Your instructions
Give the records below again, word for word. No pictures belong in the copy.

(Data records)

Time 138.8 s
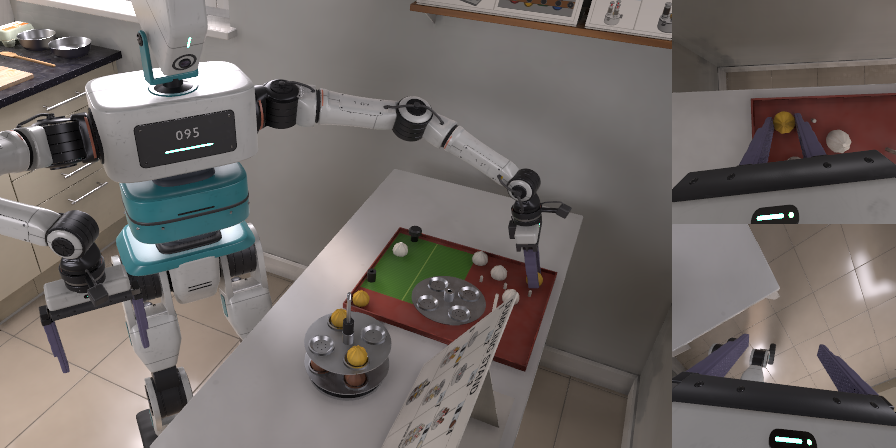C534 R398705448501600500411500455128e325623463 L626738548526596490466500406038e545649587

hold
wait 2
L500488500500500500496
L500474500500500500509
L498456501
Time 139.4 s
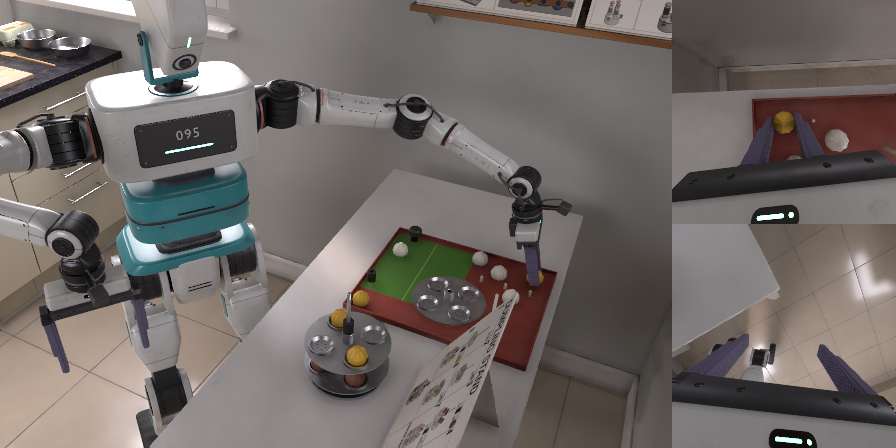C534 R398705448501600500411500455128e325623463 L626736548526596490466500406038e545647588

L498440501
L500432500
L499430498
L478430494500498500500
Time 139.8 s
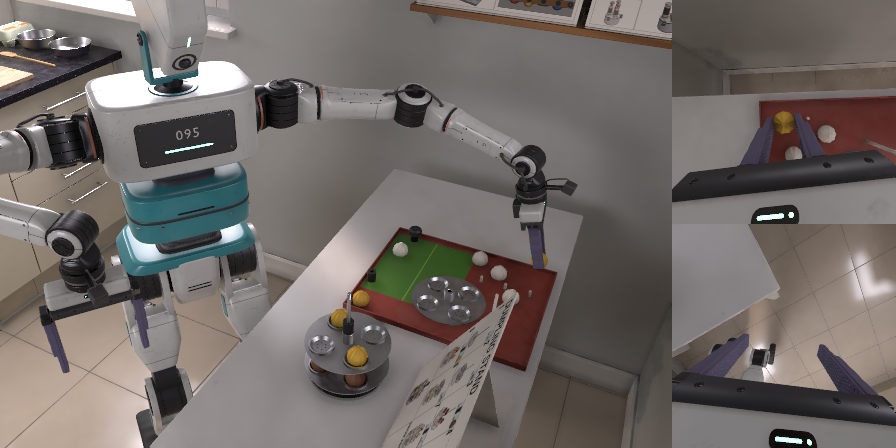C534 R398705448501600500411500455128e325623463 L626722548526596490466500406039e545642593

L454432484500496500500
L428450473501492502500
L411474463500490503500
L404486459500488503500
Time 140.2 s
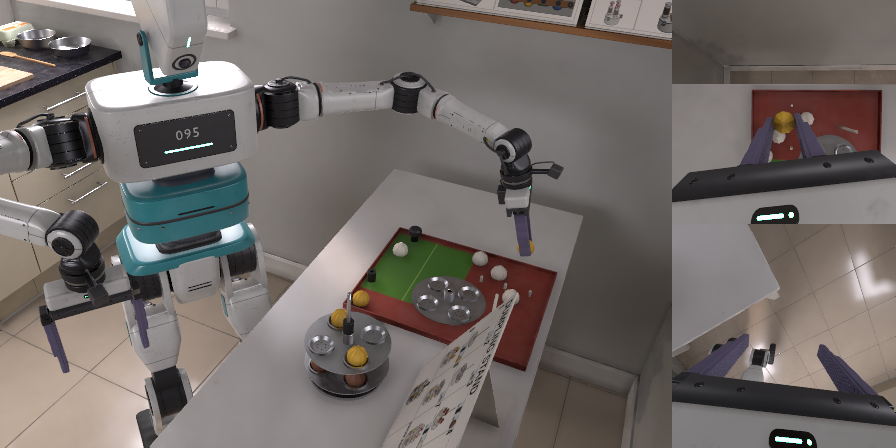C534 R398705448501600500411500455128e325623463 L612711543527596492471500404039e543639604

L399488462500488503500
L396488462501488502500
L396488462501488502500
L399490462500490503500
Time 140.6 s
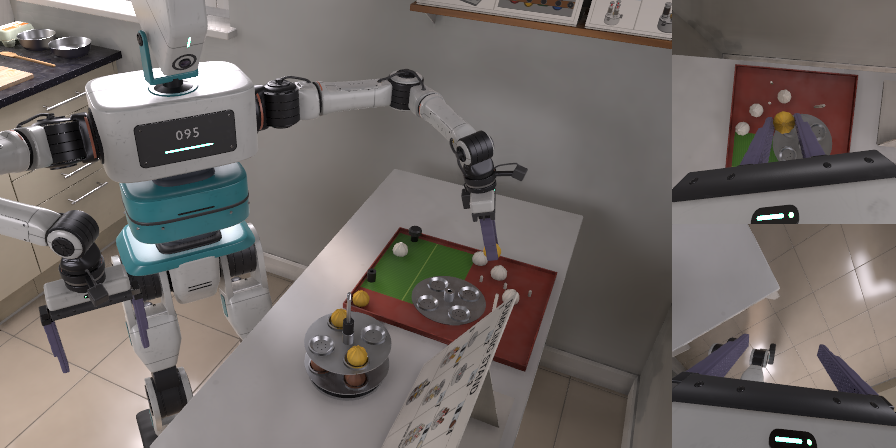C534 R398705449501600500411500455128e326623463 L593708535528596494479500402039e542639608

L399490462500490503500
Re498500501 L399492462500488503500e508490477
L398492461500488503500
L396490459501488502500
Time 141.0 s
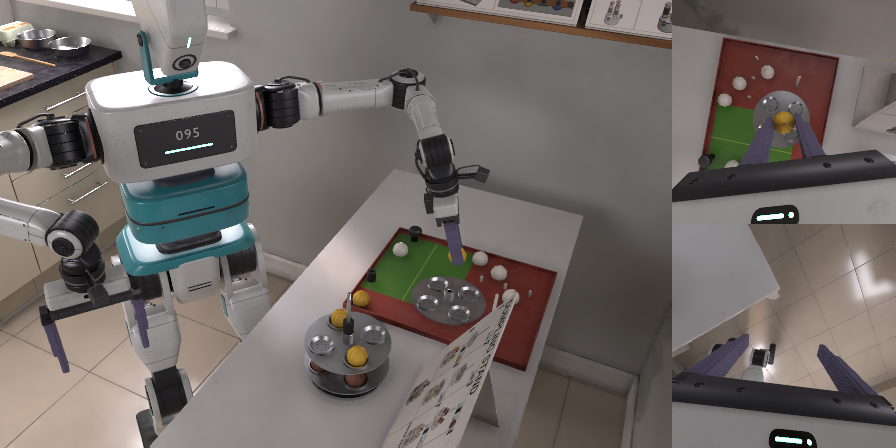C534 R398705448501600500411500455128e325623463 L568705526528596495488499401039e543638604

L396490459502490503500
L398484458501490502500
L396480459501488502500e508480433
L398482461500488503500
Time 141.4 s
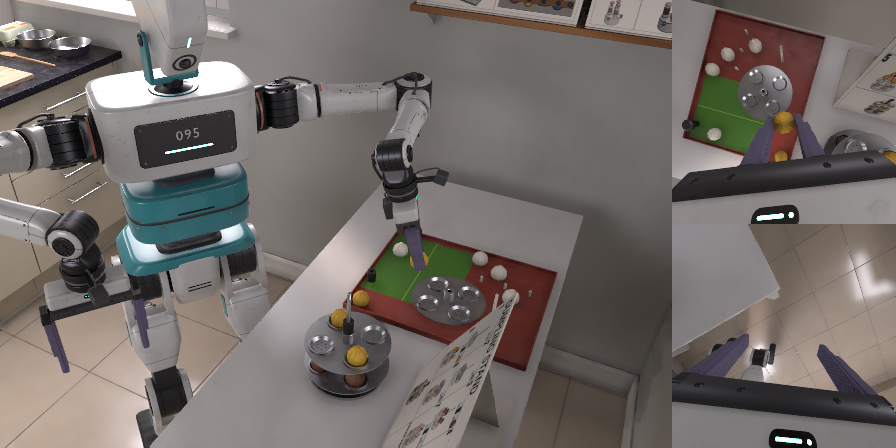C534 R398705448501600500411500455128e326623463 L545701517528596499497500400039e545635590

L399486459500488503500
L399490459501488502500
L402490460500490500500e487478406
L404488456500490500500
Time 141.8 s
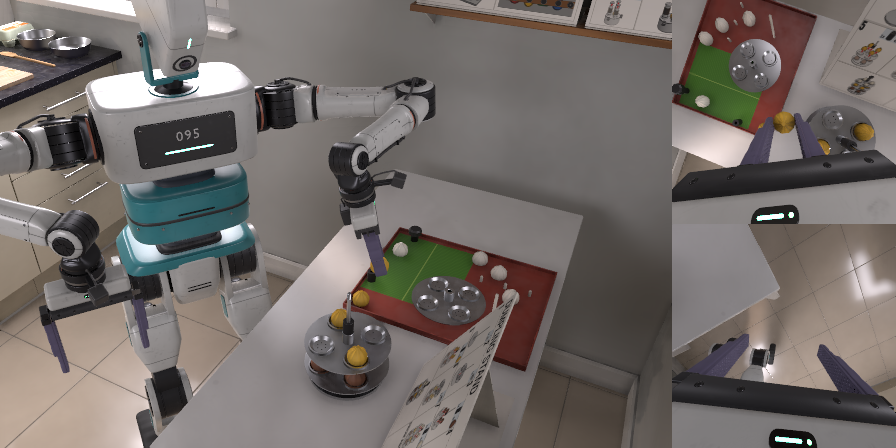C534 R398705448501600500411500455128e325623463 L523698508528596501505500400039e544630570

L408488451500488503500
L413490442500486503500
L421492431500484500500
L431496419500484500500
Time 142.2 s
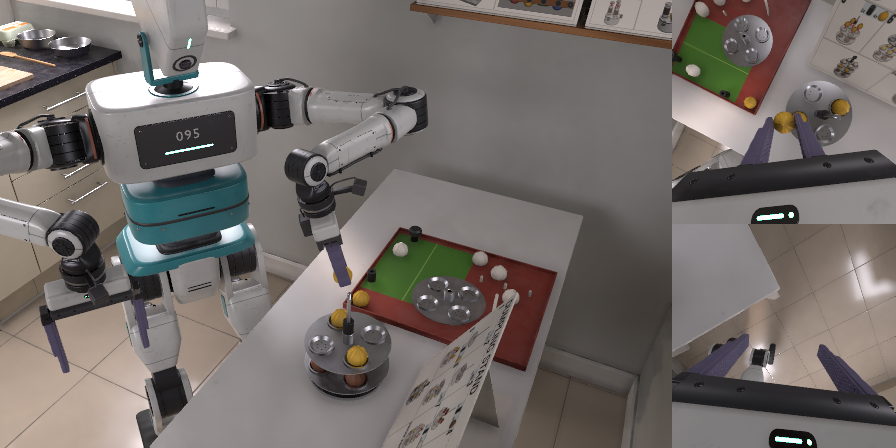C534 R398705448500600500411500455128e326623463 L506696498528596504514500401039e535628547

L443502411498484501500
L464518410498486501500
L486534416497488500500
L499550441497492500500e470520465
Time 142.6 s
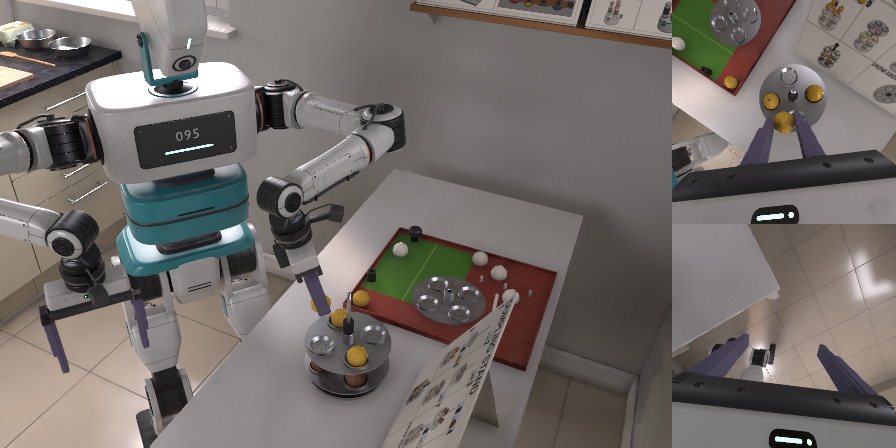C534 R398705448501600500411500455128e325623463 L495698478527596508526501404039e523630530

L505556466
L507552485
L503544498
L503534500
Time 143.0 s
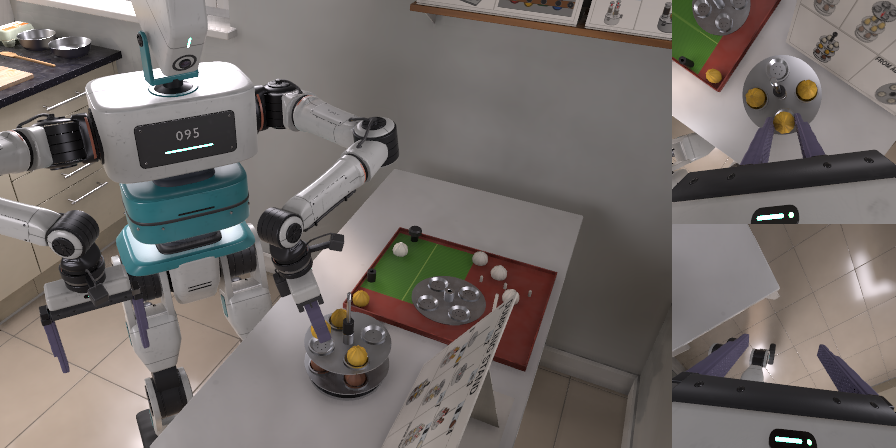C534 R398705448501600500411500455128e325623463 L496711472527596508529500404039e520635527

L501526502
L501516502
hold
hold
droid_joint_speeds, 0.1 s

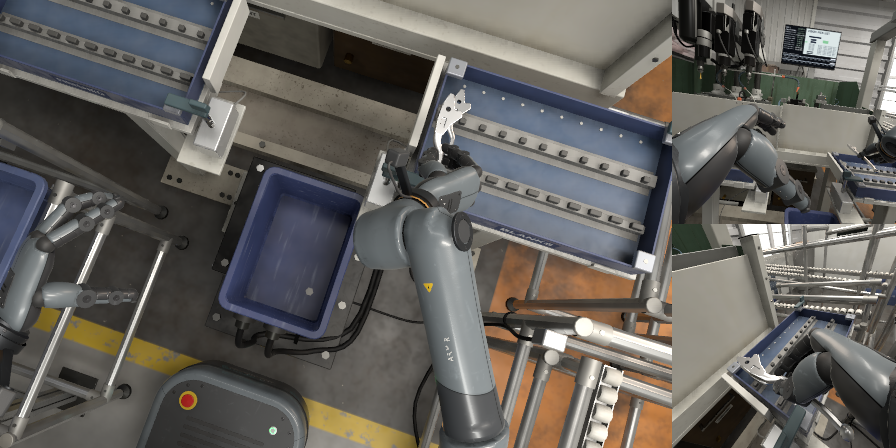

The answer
Time 138.8 s
C534 R398705448501600500411500455128e325623463 L626738548526596490466500406038e545649587

hold
wait 2
L500488500500500500496
L500474500500500500509
L498456501
Time 139.4 s
C534 R398705448501600500411500455128e325623463 L626736548526596490466500406038e545647588

L498440501
L500432500
L499430498
L478430494500498500500
Time 139.8 s
C534 R398705448501600500411500455128e325623463 L626722548526596490466500406039e545642593

L454432484500496500500
L428450473501492502500
L411474463500490503500
L404486459500488503500
Time 140.2 s
C534 R398705448501600500411500455128e325623463 L612711543527596492471500404039e543639604

L399488462500488503500
L396488462501488502500
L396488462501488502500
L399490462500490503500
Time 140.6 s
C534 R398705449501600500411500455128e326623463 L593708535528596494479500402039e542639608

L399490462500490503500
Re498500501 L399492462500488503500e508490477
L398492461500488503500
L396490459501488502500
Time 141.0 s
C534 R398705448501600500411500455128e325623463 L568705526528596495488499401039e543638604

L396490459502490503500
L398484458501490502500
L396480459501488502500e508480433
L398482461500488503500
Time 141.4 s
C534 R398705448501600500411500455128e326623463 L545701517528596499497500400039e545635590

L399486459500488503500
L399490459501488502500
L402490460500490500500e487478406
L404488456500490500500
Time 141.8 s
C534 R398705448501600500411500455128e325623463 L523698508528596501505500400039e544630570

L408488451500488503500
L413490442500486503500
L421492431500484500500
L431496419500484500500
Time 142.2 s
C534 R398705448500600500411500455128e326623463 L506696498528596504514500401039e535628547

L443502411498484501500
L464518410498486501500
L486534416497488500500
L499550441497492500500e470520465
Time 142.6 s
C534 R398705448501600500411500455128e325623463 L495698478527596508526501404039e523630530

L505556466
L507552485
L503544498
L503534500
Time 143.0 s
C534 R398705448501600500411500455128e325623463 L496711472527596508529500404039e520635527

L501526502
L501516502
hold
hold
droid_joint_speeds, 0.1 s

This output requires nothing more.